Linear and Logistic Regression

In this section we will learn about linear regression and logistic regression. These are two fundamental statistical modeling techniques that are commonly used by researchers in many different fields to test theoretical models of the relationship between a set of independent variables (variables that are thought to be causally related to another variable, called the dependent variable) and a dependent variable (the variable that is hypothesized to be influenced by the independent variables).

The fundamental difference between linear and logistic regression is that in linear regression the dependent variable is a numeric variable, whereas in logistic regression the dependent variable is a categorical variable. For example, if we were building a model to test a proposed relationship between the independent variables advertising expenditures and investment in research and development and the dependent variable product sales we would use linear regression because the dependent variable, product sales, is a numeric quantity. On the other hand, if we were building a model to test the relationship between the independent variables credit score and yearly income and a dependent variable that represents whether a borrower defaults on a loan we would use logistic regression because the dependent variable is a categorical variable consisting of two categories: will default and won’t default.

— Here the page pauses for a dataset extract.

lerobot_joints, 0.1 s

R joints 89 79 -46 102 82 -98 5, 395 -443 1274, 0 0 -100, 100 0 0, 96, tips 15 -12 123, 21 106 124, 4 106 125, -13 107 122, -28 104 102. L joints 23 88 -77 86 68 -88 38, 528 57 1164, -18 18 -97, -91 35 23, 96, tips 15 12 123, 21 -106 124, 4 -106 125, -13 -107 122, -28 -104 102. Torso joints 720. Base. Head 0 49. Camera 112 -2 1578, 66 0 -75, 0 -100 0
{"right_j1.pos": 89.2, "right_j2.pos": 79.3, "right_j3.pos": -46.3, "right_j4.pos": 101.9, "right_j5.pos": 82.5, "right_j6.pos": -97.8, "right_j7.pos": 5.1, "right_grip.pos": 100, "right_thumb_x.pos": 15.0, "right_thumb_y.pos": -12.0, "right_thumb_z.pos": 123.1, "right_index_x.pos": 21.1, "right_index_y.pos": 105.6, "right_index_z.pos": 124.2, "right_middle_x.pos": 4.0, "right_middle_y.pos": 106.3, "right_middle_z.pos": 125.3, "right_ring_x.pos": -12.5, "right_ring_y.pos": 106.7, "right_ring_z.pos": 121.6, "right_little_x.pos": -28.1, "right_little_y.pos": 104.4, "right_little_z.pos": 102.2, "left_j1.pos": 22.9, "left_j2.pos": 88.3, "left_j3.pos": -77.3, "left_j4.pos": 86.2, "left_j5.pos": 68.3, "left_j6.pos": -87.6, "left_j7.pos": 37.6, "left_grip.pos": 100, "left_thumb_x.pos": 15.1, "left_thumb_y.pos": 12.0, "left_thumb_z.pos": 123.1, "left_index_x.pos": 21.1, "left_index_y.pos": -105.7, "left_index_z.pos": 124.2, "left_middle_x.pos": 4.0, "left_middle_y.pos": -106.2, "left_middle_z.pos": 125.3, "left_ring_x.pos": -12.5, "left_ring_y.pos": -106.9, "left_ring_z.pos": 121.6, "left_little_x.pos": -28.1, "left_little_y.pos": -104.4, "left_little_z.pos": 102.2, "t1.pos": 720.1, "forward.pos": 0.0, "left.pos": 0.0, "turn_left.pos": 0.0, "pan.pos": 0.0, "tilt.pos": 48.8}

The way in which we have described linear and logistic regression models being used so far can be thought of as explanatory modeling; the purpose of an explanatory model is to explain the relationship between the independent variables and the dependent variable. For example, the linear regression models we run will produce estimates of how much the dependent variable changes in response to a one-unit change in each of the independent variables when all other variables are held constant. In other words, for the regression model proposed above that has advertising expenditures and research and development investment as independent variables and product sales as the dependent variable the regression model will estimate how much a one unit increase in advertising expenditures affects product sales and how much a one unit increase in research and development investment affects product sales. Moreover, the linear regression model will also conduct a formal hypothesis test for each independent variable in which the null hypothesis is that the variable is actually unrelated to the dependent variable (and thus any relationship estimated by the regression model is the result of random chance).

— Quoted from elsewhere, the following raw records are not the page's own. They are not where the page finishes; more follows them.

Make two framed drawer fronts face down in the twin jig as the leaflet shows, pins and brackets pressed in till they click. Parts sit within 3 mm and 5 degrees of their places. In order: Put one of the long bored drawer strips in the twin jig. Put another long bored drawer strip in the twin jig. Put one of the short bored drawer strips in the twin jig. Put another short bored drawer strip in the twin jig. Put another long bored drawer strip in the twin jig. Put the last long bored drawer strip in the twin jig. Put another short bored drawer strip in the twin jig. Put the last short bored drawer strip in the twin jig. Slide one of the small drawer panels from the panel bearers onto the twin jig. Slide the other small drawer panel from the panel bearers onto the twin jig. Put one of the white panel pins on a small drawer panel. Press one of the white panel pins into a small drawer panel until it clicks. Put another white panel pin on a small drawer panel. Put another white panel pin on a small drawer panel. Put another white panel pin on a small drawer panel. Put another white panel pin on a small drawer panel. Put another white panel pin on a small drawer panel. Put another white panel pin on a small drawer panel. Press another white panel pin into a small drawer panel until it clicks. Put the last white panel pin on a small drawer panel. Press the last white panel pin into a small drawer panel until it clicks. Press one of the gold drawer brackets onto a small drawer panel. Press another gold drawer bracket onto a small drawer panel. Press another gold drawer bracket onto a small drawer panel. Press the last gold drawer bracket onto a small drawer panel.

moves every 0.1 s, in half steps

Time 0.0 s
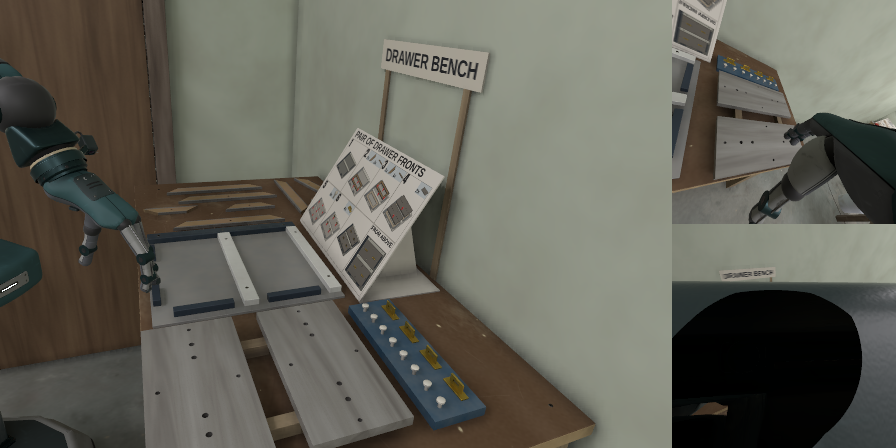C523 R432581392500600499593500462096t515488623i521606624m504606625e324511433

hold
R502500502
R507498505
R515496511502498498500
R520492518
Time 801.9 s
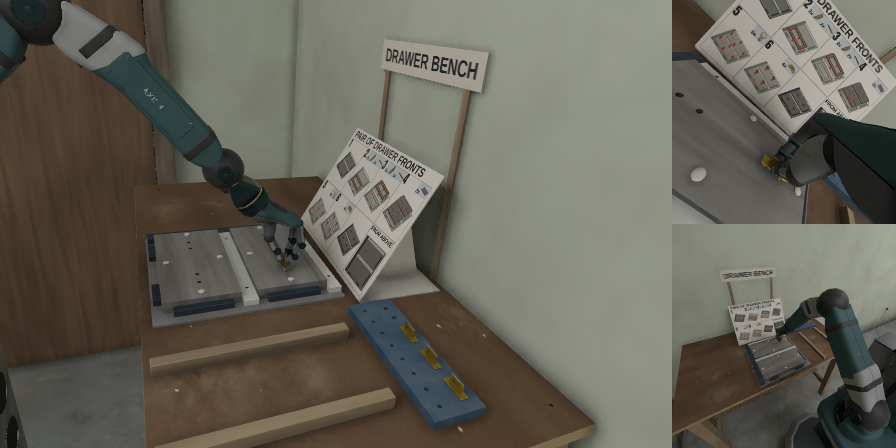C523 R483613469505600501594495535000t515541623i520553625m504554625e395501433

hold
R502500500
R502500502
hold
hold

You can see how such a model could be used for testing hypotheses about the causal relationship between the independent and dependent variables. If our hypothesis is that both advertising expenditures and research and development investments will lead to higher product sales, we can test our hypotheses by building and running a regression model with advertising expenditures and research and development investments as the independent variables and product sales as the dependent variable. If the linear regression model estimates a positive relationship between each independent variable and the dependent variable, and if the hypothesis test for each independent variable rejects the null hypothesis that the independent variable is actually unrelated to the dependent variable, then our hypotheses are supported by the linear regression model. However, if the relationship between one of the variables and product sales is found to be negative, or if the hypothesis test for one of the independent variables fails to reject the null hypothesis that the variable is unrelated to the dependent variable, then our hypothesis for that variable is not supported.

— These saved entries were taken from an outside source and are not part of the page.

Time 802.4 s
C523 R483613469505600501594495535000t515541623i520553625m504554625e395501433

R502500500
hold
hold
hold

The equations produced by linear regression and logistic regression relate the values of the independent variables to the values of the dependent variables. Because of this these models may also be used to make predictions about the value of the dependent variable depending on the values of the independent variables. Using models to make predictions is called predictive modeling. We will take a closer look at how linear and logistic regression models are used for predictive modeling in the next section of the book, which covers machine learning for predictive analytics.